Annual Report 2019

 
The Shipowners’ Club, the leading mutual P&I insurer in the smaller and specialist vessel sector, has reported resilient results for the year ending 31 December 2019.

The Club has reported a combined ratio of 105.1%, an increase in Member to 7,886 and an overall surplus of US$ 36.1m, including an investment portfolio gain of US$ 48.8m.

Consistent with last year, whilst there has been growth in income, the Club has also seen some growth in both claims costs and administrative expenses. The overall claims cost has increased by US$ 5.5m compared to 2018 and this has therefore contributed to the overall underwriting loss of US$ 10.3m (a combined ratio of 105.1%). The claims cost inflation has been driven by International Group pool claims, which have seen a year on year increase of US$ 6.1m.

Operating expenses amounted to US$ 53.7m (2018: US$ 52.2m) – a 2.9% increase. Operating expenses include the acquisition costs incurred from Members’ brokers (which saw a small decrease in the year) as well as the administrative costs of running the Club.

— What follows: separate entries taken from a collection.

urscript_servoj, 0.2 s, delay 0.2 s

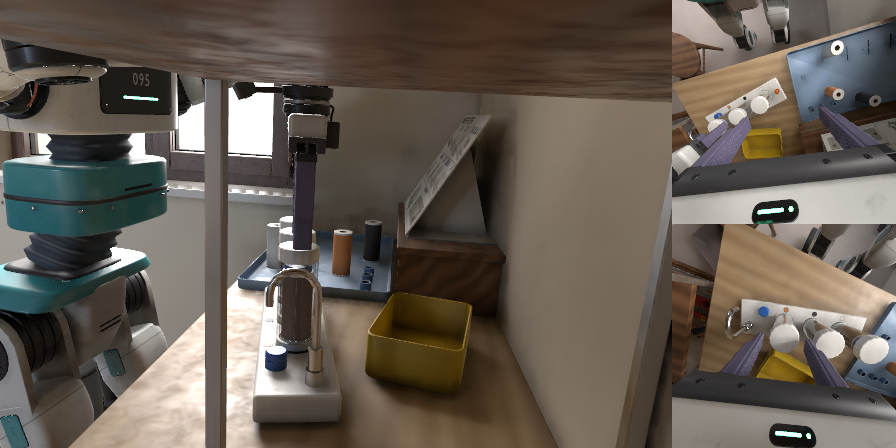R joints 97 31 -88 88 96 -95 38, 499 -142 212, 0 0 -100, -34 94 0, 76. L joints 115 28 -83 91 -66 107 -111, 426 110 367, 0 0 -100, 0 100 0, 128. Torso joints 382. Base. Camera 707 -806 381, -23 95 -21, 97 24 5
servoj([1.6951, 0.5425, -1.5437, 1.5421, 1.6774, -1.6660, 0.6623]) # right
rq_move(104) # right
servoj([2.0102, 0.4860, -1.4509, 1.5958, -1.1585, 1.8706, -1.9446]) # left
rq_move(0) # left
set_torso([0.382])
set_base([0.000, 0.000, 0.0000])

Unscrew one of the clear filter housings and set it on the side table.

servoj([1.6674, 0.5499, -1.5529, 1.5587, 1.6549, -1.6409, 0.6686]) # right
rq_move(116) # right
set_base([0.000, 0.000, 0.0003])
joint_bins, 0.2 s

The higher claims costs and administrative costs were countered by a year on year decrease in the Club’s reinsurance costs, from US$ 29.6m in 2018 to US$ 24.9m in 2019.

Financial summary

  • Combined ratio 105.1% (2018: 104.2%)
  • Capital and free reserves US$ 340.0m (2018: US$ 303.8m)
  • Earned premiums, net of reinsurance US$ 200.0m (2018: US$ 195.0m)
  • Incurred claims, net of reinsurance US$ 156.5m (2018: US$ 151.0m)
  • Underwriting deficit US$ 10.3m (2018: deficit of US$ 8.2m)
  • Investments returned a gain of US$ 48.8m (2018: loss of US$ 28.8m)
  • Entered Members 7,886 (2018: 7,444)

Financial review

The Club has generated a surplus for the year of US$ 36.1m (2018: deficit of US$ 37.9m). This surplus is primarily the result of an underwriting loss of US$ 10.2m (2018: loss of US$ 8.2m)mitigated by a gain from the investment portfolio of US$ 48.8m (2018: loss of US$ 28.8m).

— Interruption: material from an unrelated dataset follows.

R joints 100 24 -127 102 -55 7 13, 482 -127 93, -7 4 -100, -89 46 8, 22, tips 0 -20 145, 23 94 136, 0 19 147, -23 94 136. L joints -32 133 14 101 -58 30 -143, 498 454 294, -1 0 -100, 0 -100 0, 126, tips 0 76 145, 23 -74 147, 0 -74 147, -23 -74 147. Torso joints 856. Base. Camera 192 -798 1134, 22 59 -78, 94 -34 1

The Club’s investment portfolio returned an overall gain in the year of US$ 48.8m which was very welcome following the loss of US$ 28.8m in the prior year. The last few years have been reasonably volatile in the financial markets, with the portfolio returning a strong gain in 2017 and 2019, but a loss in 2018. The Club manages the investment portfolio with a long-term view and it is pleasing to note that the returns generated from the portfolio have been able to be used for Members’ benefit by subsidising the Club’s underwriting losses in the past two financial years.